Le bongo des montagnes est devenu le «fantôme de la forêt», difficile à repérer au milieu des denses arbustes grâce à son camouflage exceptionnel.
Espèce en danger critique d’extinction, l’animal est progressivement réintroduit dans son milieu naturel par des défenseurs de l’environnement afin d’accroître la population de cette antilope rare, indigène des forêts kenyanes.
Le bongo des montagnes est une antilope rare reconnaissable à sa robe brune et à ses rayures blanches caractéristiques. Avec moins de 100 individus restants à l’état sauvage, une réserve naturelle basée au Kenya les élève et les réintroduit progressivement dans la nature, avec pour objectif d’atteindre 750 bongos sauvages d’ici 2050.
Située sur les pentes brumeuses du mont Kenya, le plus haut sommet du Kenya, en bordure de forêt, la réserve de faune sauvage du mont Kenya, d’une superficie de 506 hectares, dans la région de Nanyuki, s’emploie à restaurer les instincts de survie des bongos nés en captivité. L’objectif est de garantir que ces animaux puissent se nourrir sans intervention humaine, échapper aux prédateurs et développer une forte immunité contre les maladies à l’état sauvage.
La semaine dernière, la réserve a importé quatre nouveaux bongos mâles de l’Association européenne des zoos et aquariums (EAZA), via la République tchèque. Ces nouveaux arrivants, actuellement en quarantaine et en observation constante, seront croisés avec les descendants de 18 bongos arrivés des États-Unis en 2004, afin d’assurer une plus grande diversité génétique.
Le responsable de la réserve, le Dr Robert Aruho, explique que la consanguinité entre bongos aux gènes similaires est découragée dans le cadre de la reconstitution de la population de cette espèce en danger critique d’extinction.
«Nous voulons des bongos non seulement robustes physiquement, mais aussi porteurs de gènes forts pour la génération suivante», a-t-il déclaré.
Les bongos sont originaires des forêts du mont Kenya, d’Aberdare, d’Eburu et de Mau, au Kenya, qui jouent un rôle essentiel dans la protection des forêts vitales pour l’approvisionnement en eau du pays.
Le dernier bongo sauvage a été aperçu dans la forêt du mont Kenya en 1994, avant que la réserve ne réintroduise les dix premiers bongos dans la nature en 2022. Aujourd’hui, ils évoluent parmi les lianes et les arbustes orangés qui constituent une partie de leur végétation préférée.
La population de bongos a fortement diminué après la mort de milliers d’entre eux lors d’épidémies dans les années 1960. Dans les années 1980, le défenseur de l’environnement Don Hunt a exporté 36 bongos aux États-Unis afin de les élever en captivité, dans l’optique de les réintroduire dans leur milieu naturel une fois les conditions améliorées.
Lors de l’ouverture de la réserve faunique du mont Kenya en 2004, 18 descendants de ces bongos ont été importés et se sont depuis croisés avec d’autres espèces, portant la population de la réserve à 102 individus.

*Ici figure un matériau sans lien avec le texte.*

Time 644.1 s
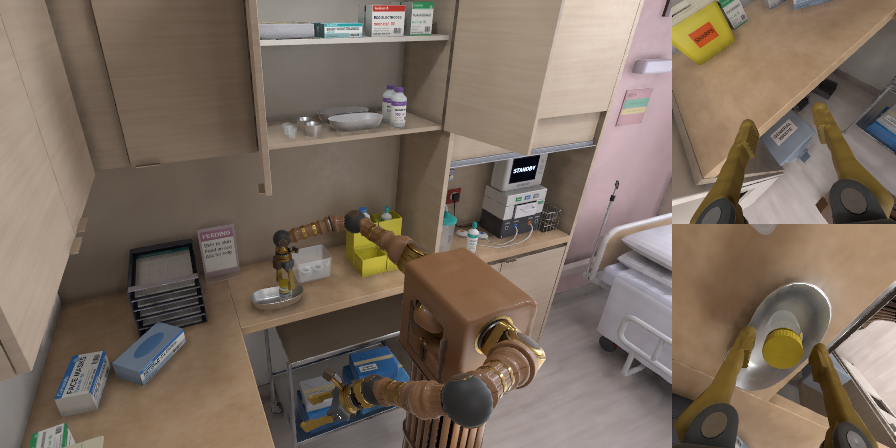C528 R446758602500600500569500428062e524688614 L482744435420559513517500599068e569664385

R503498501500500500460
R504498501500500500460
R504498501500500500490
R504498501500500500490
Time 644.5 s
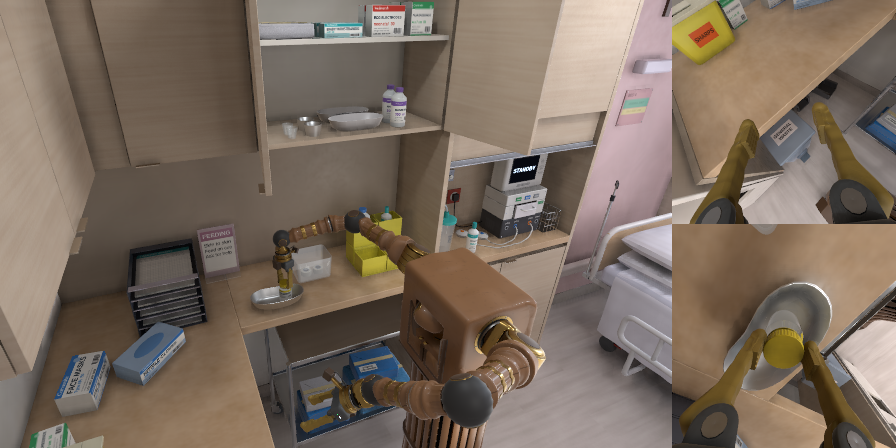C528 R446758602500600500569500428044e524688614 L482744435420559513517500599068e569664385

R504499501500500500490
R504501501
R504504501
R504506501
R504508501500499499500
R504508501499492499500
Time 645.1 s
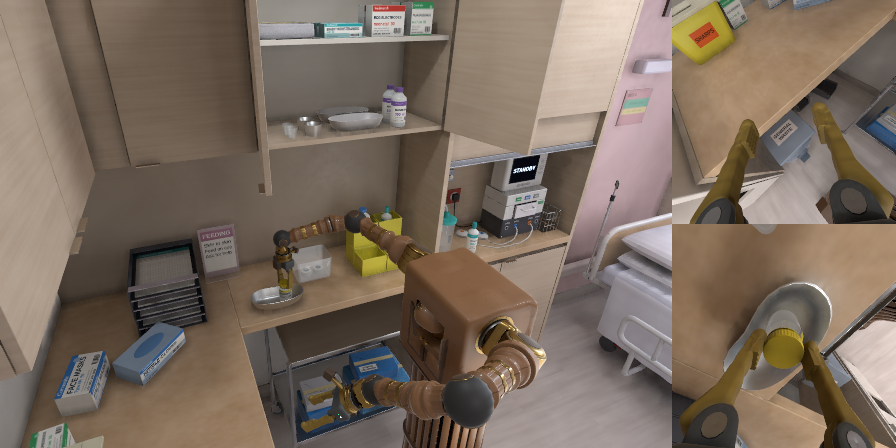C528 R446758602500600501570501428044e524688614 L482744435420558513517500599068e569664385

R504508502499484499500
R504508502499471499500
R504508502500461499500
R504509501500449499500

Caroline Makena, 33 ans, a grandi dans la région du mont Kenya et se souvient des récits de sa grand-mère sur les bongos, qui affirmait que c’était la viande de brousse préférée de sa communauté. Pourtant, elle n’en avait jamais vu avant de venir travailler comme jardinière dans la réserve.
«Je ne savais pas que les bongos étaient aussi beaux, et je pense que ma communauté les appréciait non seulement pour leur viande, mais aussi pour leur beauté», a-t-elle commenté.

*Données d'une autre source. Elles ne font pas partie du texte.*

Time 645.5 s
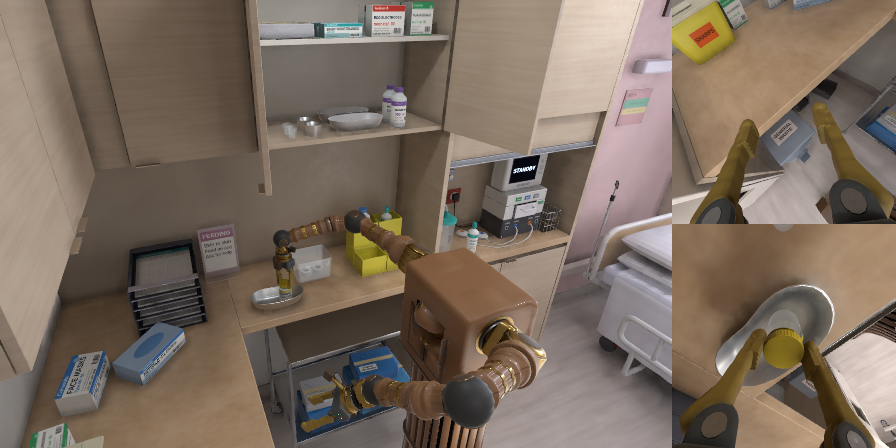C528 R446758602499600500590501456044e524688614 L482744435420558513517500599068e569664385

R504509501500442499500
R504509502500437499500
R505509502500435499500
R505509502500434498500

Les bongos sont timides et savent se camoufler malgré leurs rayures blanches distinctives. Ces atouts sont essentiels à leur survie à l’état sauvage. Andrew Mulani, assistant du programme de conservation des bongos au sein de la réserve, explique que les bongos sont suivis pendant des mois avant d’être réintroduits dans la nature afin de sélectionner les individus les plus timides, car les animaux dociles seraient des proies faciles pour les prédateurs.

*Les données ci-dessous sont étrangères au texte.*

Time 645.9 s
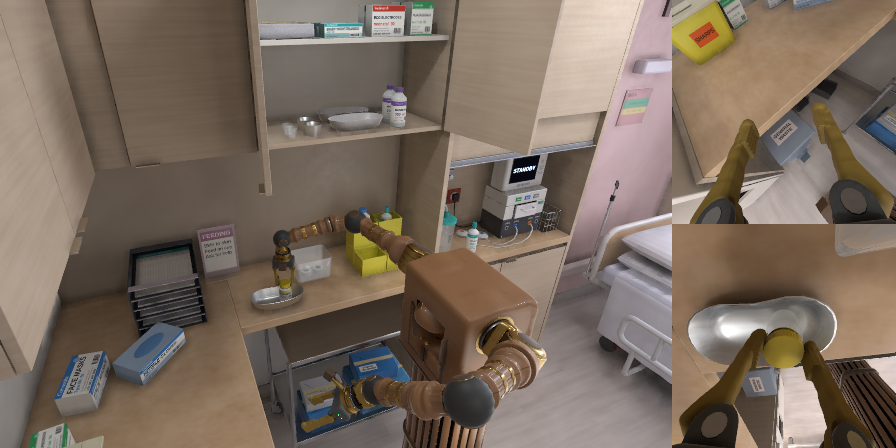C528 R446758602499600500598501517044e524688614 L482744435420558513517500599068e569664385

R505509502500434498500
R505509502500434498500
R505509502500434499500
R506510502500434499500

Son plus grand moment de satisfaction a été la naissance du quatrième bongo à l’état sauvage l’année dernière, signe que les bongos prospèrent dans leur habitat naturel et que leur population est appelée à croître.
La gestation des bongos dure neuf mois, un facteur qui a freiné la croissance de leur population. Ils sont également plus sensibles à certaines plantes et conditions météorologiques que d’autres espèces d’antilopes vivant dans le même écosystème.
Alors que l’équipe de conservationnistes du mont Kenya s’efforce de sauver cette espèce en danger critique d’extinction, en complétant le régime alimentaire des bongos, composé d’arbustes, par des granulés nutritifs spéciaux, des milliers de touristes qui visitent chaque année la réserve s’émerveillent devant leurs cornes spiralées, espérant que ce «fantôme de la forêt» deviendra une vision plus commune dans les forêts kenyanes.